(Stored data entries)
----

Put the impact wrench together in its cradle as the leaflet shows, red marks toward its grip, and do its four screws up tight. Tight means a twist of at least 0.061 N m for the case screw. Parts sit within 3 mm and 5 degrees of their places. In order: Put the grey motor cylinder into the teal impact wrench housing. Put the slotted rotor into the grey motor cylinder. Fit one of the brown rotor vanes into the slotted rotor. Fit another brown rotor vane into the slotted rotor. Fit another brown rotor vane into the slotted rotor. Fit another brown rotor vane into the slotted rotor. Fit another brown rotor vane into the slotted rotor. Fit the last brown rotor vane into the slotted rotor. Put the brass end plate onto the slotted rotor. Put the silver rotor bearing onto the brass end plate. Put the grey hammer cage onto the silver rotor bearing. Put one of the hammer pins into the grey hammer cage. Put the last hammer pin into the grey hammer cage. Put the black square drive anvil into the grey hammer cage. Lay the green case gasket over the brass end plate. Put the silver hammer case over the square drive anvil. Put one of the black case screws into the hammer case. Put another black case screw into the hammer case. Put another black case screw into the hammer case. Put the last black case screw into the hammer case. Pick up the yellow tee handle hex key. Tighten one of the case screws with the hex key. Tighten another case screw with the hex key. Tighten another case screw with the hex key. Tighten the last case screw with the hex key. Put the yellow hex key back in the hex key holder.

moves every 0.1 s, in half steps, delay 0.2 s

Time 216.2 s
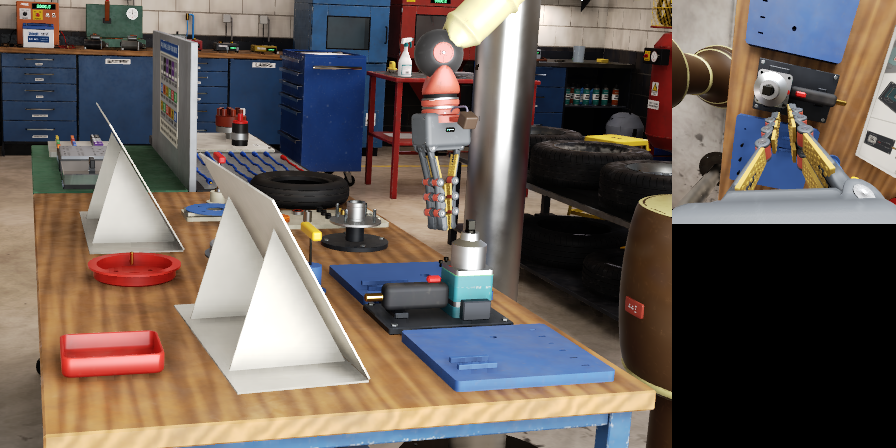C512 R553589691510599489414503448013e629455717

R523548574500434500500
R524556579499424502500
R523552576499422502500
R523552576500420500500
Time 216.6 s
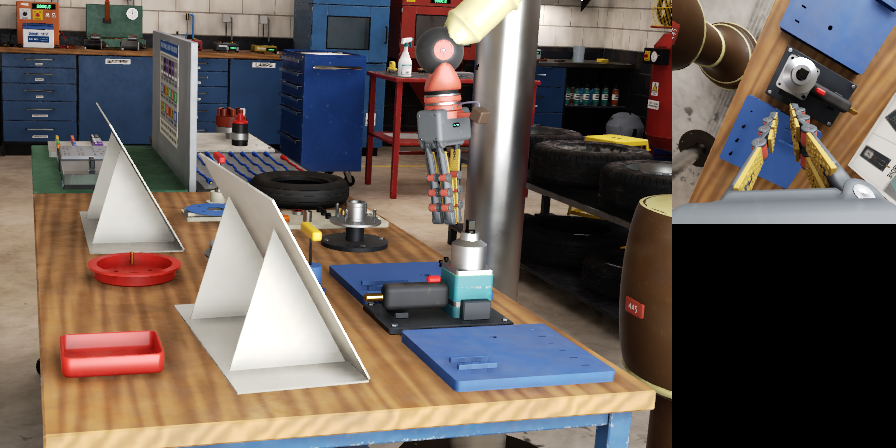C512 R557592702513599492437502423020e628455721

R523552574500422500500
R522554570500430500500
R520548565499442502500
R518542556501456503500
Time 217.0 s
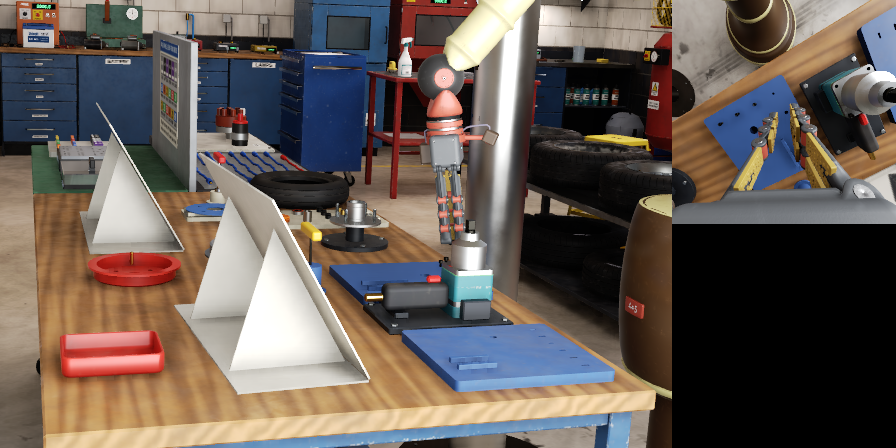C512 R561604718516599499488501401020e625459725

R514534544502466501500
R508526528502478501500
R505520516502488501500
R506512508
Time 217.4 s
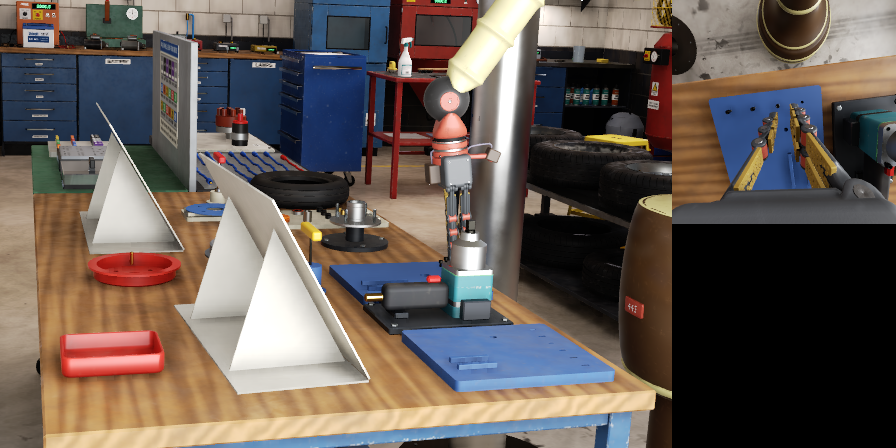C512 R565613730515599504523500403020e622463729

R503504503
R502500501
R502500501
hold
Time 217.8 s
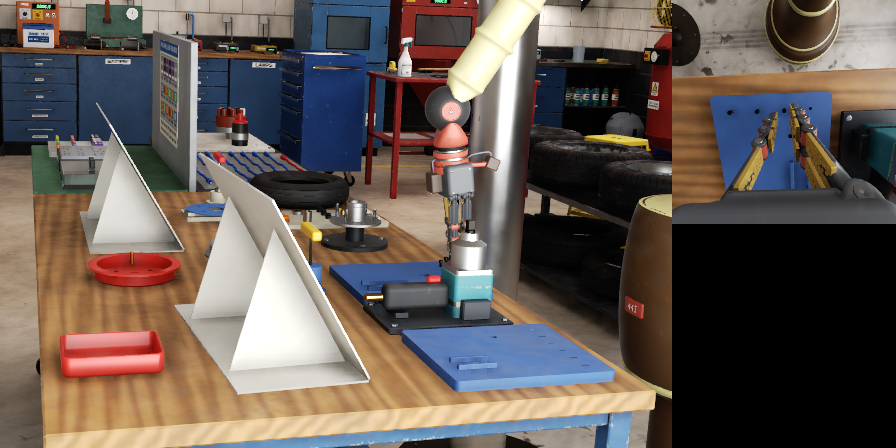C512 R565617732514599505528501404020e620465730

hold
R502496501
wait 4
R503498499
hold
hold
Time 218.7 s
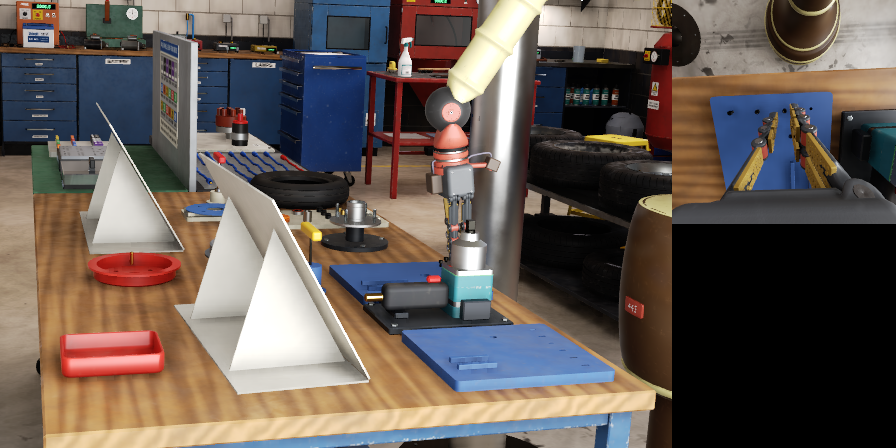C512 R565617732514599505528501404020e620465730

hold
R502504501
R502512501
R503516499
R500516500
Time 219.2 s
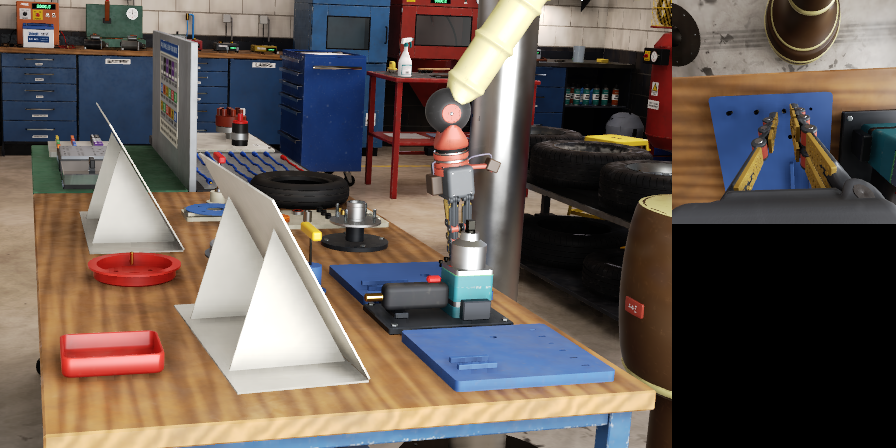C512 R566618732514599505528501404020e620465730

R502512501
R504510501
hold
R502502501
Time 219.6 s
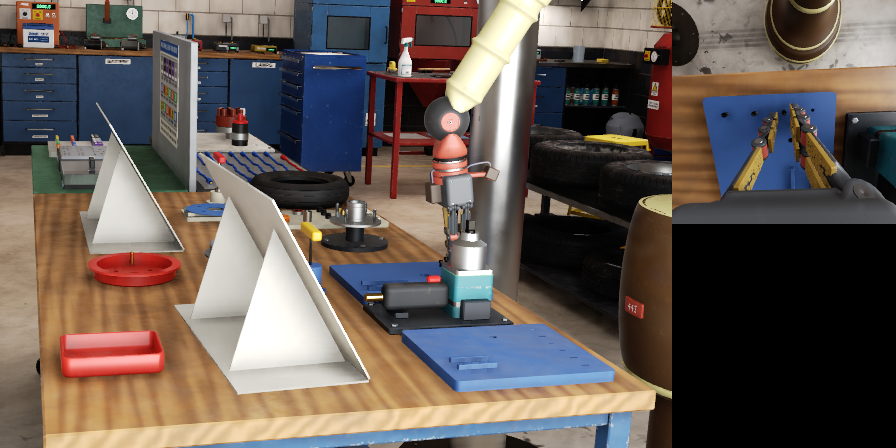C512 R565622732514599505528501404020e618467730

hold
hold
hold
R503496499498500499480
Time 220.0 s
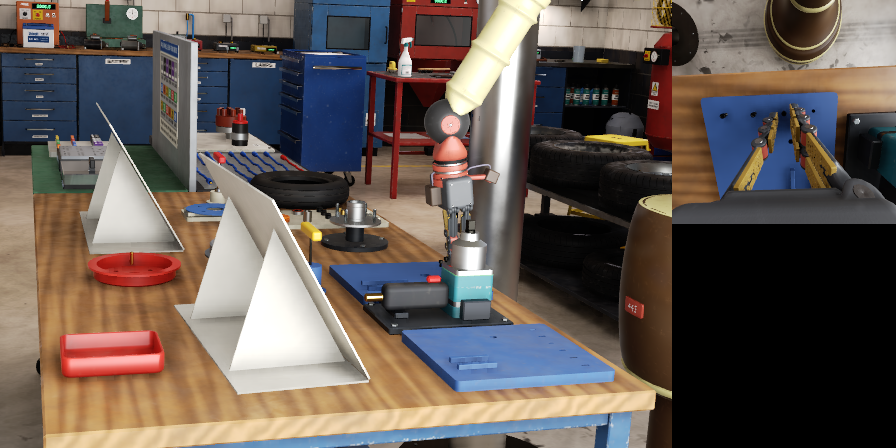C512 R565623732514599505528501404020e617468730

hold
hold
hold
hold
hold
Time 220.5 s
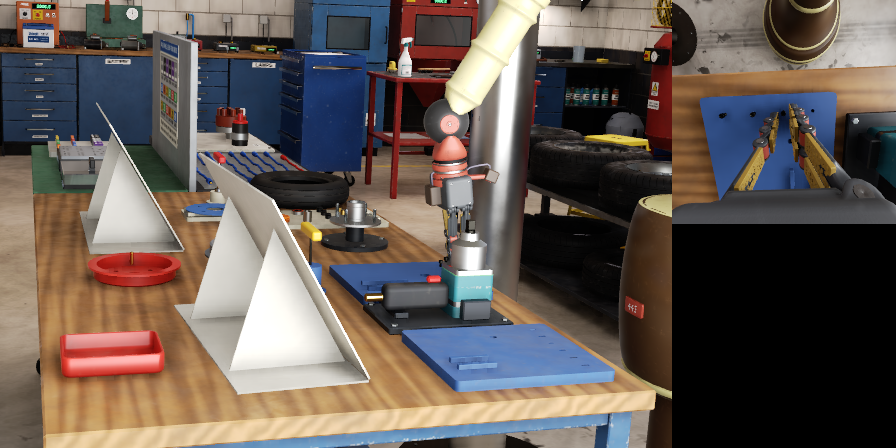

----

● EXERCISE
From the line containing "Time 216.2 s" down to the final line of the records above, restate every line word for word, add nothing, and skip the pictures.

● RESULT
Time 216.2 s
C512 R553589691510599489414503448013e629455717

R523548574500434500500
R524556579499424502500
R523552576499422502500
R523552576500420500500
Time 216.6 s
C512 R557592702513599492437502423020e628455721

R523552574500422500500
R522554570500430500500
R520548565499442502500
R518542556501456503500
Time 217.0 s
C512 R561604718516599499488501401020e625459725

R514534544502466501500
R508526528502478501500
R505520516502488501500
R506512508
Time 217.4 s
C512 R565613730515599504523500403020e622463729

R503504503
R502500501
R502500501
hold
Time 217.8 s
C512 R565617732514599505528501404020e620465730

hold
R502496501
wait 4
R503498499
hold
hold
Time 218.7 s
C512 R565617732514599505528501404020e620465730

hold
R502504501
R502512501
R503516499
R500516500
Time 219.2 s
C512 R566618732514599505528501404020e620465730

R502512501
R504510501
hold
R502502501
Time 219.6 s
C512 R565622732514599505528501404020e618467730

hold
hold
hold
R503496499498500499480
Time 220.0 s
C512 R565623732514599505528501404020e617468730

hold
hold
hold
hold
hold
Time 220.5 s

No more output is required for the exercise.